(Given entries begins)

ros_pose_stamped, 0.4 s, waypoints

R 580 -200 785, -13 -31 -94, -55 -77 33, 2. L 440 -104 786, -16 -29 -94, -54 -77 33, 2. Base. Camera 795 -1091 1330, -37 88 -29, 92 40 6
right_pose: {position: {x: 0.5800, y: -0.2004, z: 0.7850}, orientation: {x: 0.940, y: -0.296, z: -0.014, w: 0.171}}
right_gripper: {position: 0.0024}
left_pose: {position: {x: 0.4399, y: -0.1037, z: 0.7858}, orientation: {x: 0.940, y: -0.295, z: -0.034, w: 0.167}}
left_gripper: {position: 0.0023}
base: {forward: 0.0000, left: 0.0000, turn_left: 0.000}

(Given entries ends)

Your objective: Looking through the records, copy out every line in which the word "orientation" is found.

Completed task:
right_pose: {position: {x: 0.5800, y: -0.2004, z: 0.7850}, orientation: {x: 0.940, y: -0.296, z: -0.014, w: 0.171}}
left_pose: {position: {x: 0.4399, y: -0.1037, z: 0.7858}, orientation: {x: 0.940, y: -0.295, z: -0.034, w: 0.167}}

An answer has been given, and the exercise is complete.